Hi Joe Schmoe,
Been wondering about this approach. Are you saying one can successfully duplicate a functioning OS and installed applications and any configuration changes by simply copying the appropriate files to a new SD card?
Yes. In Linux, this works. Yey for Linux!
That would be cool; in the Windows world this is impossible (I think) as there are hidden files and registries and histories and other unfathomables. In windows a disk image is the only thing (I think) that can be done.
Righto. Linux is very much "What you see is what you get", unlike Windows.
Could you give me more details, I'm not understanding
1.why /boot needs to be unmounted after the cp -av command
That's to avoid copying the contents of /boot into the new rootfs.
Note: This process is actually cleaner if you aren't copying from a live system. That is, if you can boot from a different system, and then copy files between partitions that aren't currently in use. But it *can* be done live and will almost always work (only in rare, pathological cases does it fail). Other posters on the forum will tell you that copying from live systems is a "no-no", but as I said, it usually works out OK. In this model (the one I am suggesting so far), you will be copying from the current root (/) to your SD card mounted on "sda".
What this all means is that the cleanest way to do it is to have another working boot system on the Pi, and then mount the source card (the one you're copying from) on, say "sda" and the other one (the target) on "sdb".
2. "mkfs" is a way to format the new SD card prior to writing to it??
Right. It is analogous to the DOS/Windows "FORMAT" command.
3. How do you sort out the physical storage devices, sda1 in your example? I'm guessing the original SD card is called sda0??
Basically, you just have to know.
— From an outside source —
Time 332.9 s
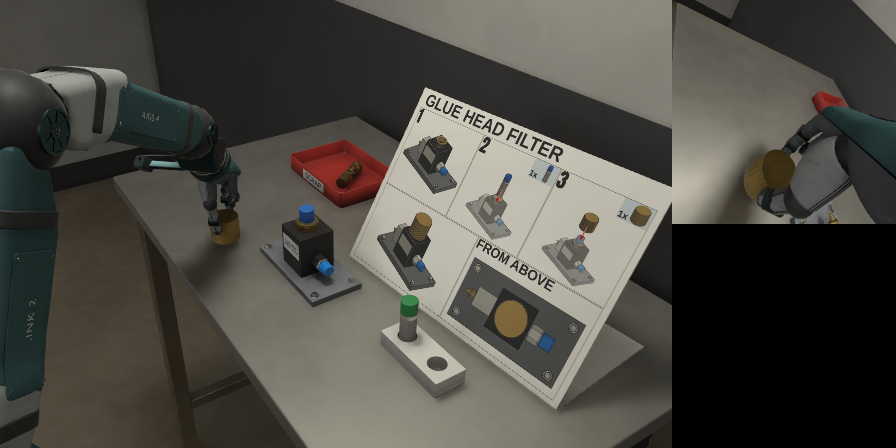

It is basic Linux stuff.
If you are copying from a live system, then your source SD card will be mounted as /. When you then put another SD card into an SD card reader and plug that into your Pi, it will (usually) come up as "/dev/sda" (you can check this by looking at the output of "dmesg" and also by looking at the (pseudo-) file "/proc/partitions").
Alternatively, if you've booted from another SD card, and put your original SD card into a reader and (yet another) one - the target - into another SD card reader, then the first one (the source) will (usually) be /dev/sda and the second one will (usually) be /dev/sdb. Within each "device", the partitions are numbered like "/dev/sda1", "/dev/sda2", etc. My personal convention is to create directories under /mnt, called "/mnt/sda1", "/mnt/sda2", etc - and mount the corresponding "/dev" files under the matching "/mnt" directories.
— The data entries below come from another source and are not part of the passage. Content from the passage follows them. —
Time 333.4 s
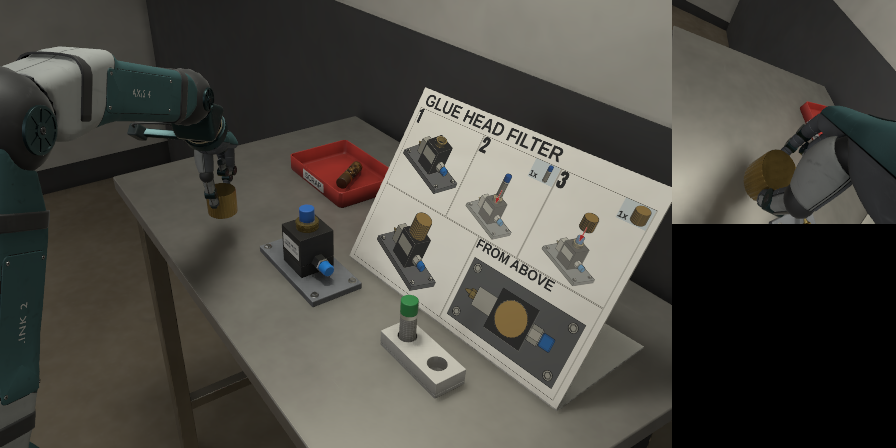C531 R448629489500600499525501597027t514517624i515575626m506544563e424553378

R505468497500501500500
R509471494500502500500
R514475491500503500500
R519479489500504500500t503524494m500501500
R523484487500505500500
Finally, note that all of this is assuming you are using a command line, not a GUI. GUIs screw everything up by trying to be "helpful" and "auto-mounting" your SD cards and USB "sticks" for you, creating stupidly named directories that leave you chasing your tail. This obvious mis-feature can be turned off by editing some config file and it is highly recommended that you do so - but the exact details of how to do this are beyond the scope of this document. But in any case, this stuff is best done from a command line w/o any GUI running.
And some folks need to stop being fanboys and see the forest behind the trees.